1.从huggingface下载英文预训练权重(权重来源于MetaLLama2):
注:Llama 2的所有权重都需要向Meta提交申请,如有需要,请开发者自行申请。
下载完成后,运行如下转换脚本,将huggingface的权重转换为完整的ckpt权重。
python mindformers/models/llama/convert_weight.py \
--torch_ckpt_dir TORCH_CKPT_DIR \
--mindspore_ckpt_path {path}/MS_CKPT_NAME
# 参数说明
torch_ckpt_dir: huggingface权重保存目录路径
mindspore_ckpt_path: 权重保存文件名,可以指定自定义保存路径
- 获取MindFormers提供的已转换权重 可通过from_pretrained接口下载,也可直接从下面的链接获取
分布式训练/微调后所得到的权重文件为根据策略切分后的权重,需要手动将切分权重合一,以用于评估和推理。

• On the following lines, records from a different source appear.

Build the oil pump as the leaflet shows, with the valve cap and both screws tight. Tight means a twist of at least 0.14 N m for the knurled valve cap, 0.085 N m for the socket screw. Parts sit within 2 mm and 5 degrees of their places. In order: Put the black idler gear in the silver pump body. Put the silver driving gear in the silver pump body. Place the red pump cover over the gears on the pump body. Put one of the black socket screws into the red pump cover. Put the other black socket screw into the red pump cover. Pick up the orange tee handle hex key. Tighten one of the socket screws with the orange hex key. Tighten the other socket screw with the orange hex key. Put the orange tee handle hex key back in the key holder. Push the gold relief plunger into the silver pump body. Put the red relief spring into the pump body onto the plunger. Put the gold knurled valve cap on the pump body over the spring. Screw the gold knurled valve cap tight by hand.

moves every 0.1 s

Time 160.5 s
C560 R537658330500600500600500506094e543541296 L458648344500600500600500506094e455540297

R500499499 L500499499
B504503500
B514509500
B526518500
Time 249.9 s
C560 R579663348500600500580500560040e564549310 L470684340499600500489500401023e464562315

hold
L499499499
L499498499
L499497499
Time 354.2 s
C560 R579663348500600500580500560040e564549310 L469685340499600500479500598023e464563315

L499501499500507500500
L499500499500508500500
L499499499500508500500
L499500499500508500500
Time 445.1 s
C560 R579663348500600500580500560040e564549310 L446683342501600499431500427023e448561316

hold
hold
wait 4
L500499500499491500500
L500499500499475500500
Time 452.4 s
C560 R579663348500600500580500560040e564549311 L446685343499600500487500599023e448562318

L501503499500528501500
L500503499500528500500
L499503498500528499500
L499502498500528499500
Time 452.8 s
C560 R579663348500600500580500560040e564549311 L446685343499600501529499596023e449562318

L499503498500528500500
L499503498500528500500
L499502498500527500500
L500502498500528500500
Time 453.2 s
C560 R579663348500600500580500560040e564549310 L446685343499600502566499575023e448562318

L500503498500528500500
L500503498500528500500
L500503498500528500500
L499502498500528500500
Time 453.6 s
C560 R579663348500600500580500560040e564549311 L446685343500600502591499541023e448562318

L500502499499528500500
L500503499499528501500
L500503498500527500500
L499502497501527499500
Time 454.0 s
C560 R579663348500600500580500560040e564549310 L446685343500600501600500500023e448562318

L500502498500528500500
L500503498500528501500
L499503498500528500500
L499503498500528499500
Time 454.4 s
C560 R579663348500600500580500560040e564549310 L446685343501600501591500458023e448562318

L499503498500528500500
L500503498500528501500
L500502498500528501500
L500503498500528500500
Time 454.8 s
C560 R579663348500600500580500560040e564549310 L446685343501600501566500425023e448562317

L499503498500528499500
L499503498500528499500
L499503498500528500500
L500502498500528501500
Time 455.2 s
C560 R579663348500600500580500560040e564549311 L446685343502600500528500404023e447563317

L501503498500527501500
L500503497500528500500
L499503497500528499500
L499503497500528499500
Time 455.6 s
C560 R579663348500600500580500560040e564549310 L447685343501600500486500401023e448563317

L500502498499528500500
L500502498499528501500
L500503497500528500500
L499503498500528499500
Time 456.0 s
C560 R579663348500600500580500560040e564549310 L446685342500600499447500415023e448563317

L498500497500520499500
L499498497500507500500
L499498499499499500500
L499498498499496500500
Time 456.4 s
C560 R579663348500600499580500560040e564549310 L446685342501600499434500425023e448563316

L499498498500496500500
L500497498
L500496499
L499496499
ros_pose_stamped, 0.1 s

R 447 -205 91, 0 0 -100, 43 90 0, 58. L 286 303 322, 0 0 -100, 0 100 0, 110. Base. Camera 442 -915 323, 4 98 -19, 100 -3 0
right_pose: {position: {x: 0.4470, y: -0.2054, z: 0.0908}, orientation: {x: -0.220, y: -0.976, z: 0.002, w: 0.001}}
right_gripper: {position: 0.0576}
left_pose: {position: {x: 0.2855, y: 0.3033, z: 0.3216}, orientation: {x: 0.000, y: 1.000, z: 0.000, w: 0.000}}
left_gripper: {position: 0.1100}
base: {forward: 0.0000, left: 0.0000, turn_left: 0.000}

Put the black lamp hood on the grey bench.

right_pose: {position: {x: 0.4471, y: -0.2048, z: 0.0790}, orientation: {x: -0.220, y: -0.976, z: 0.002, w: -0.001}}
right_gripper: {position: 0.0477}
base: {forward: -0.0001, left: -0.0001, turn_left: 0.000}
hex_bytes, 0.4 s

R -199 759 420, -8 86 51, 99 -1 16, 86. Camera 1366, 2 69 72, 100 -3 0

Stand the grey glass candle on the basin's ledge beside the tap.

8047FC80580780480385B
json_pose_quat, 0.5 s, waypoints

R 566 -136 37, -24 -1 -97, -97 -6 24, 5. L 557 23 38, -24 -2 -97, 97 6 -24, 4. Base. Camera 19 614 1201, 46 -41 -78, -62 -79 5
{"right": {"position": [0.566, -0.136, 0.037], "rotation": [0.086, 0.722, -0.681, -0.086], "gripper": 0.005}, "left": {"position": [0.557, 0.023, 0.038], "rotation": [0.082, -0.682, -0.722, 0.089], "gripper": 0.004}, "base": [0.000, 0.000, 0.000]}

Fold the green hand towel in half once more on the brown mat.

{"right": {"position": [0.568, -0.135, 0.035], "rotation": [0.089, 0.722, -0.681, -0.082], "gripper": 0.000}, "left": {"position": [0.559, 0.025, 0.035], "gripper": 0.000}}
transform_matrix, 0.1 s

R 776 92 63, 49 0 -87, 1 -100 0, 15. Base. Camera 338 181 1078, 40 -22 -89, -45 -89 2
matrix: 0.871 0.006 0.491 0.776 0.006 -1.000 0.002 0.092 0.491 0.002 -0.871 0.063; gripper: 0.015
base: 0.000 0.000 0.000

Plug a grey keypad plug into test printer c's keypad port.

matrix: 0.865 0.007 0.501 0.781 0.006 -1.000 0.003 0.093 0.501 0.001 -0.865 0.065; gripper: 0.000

涉及到ckpt的单卡,多卡转换,详细教程请参考特性文档模型[权重切分与合并](
- step 1. 获取模型切分策略文件:
在执行微调脚本时,模型完成编译后,将会在output/strategy
路径下生成各卡的切分策略文件,用于权重合并。
- step 2. 运行
mindformers/tools/transform_ckpt.py
脚本进行多卡权重合并:
python transform_ckpt.py \
--src_ckpt_strategy {path}/output/strategy/ \
--src_ckpt_dir {path}/output/checkpoint/ \
--dst_ckpt_dir {path}/target_checkpoint/ \
--prefix llama2_7b
# 参数说明
src_ckpt_strategy: 步骤1中的切分策略文件路径
src_ckpt_dir: 原切分权重文件夹
dst_ckpt_dir: 目标路径
prefix: ckpt文件前缀名
注:
transform_checkpoints
接口当前仅mindspore 2.0以上版本支持,如当前硬件环境只支持2.0以下版本,可以新建conda环境安装mindspore 2.0的cpu版本以执行该脚本
可以使用AutoClass接口,通过模型名称获取相应的model/preprocess/tokenizer等实例,并自动下载并加载权重
from_pretrained()
接口会自动从云上下载预训练的模型,存储路径:mindformers/checkpoint_download/llama2
import mindspore
from mindformers import AutoConfig, AutoModel, AutoTokenizer
# 指定图模式,指定使用训练卡id
mindspore.set_context(mode=0, device_id=0)
tokenizer = AutoTokenizer.from_pretrained('llama2_7b')
# model的实例化有以下两种方式,选择其中一种进行实例化即可
# 1. 直接根据默认配置实例化
model = AutoModel.from_pretrained('llama2_7b')
# 2. 自定义修改配置后实例化
config = AutoConfig.from_pretrained('llama2_7b')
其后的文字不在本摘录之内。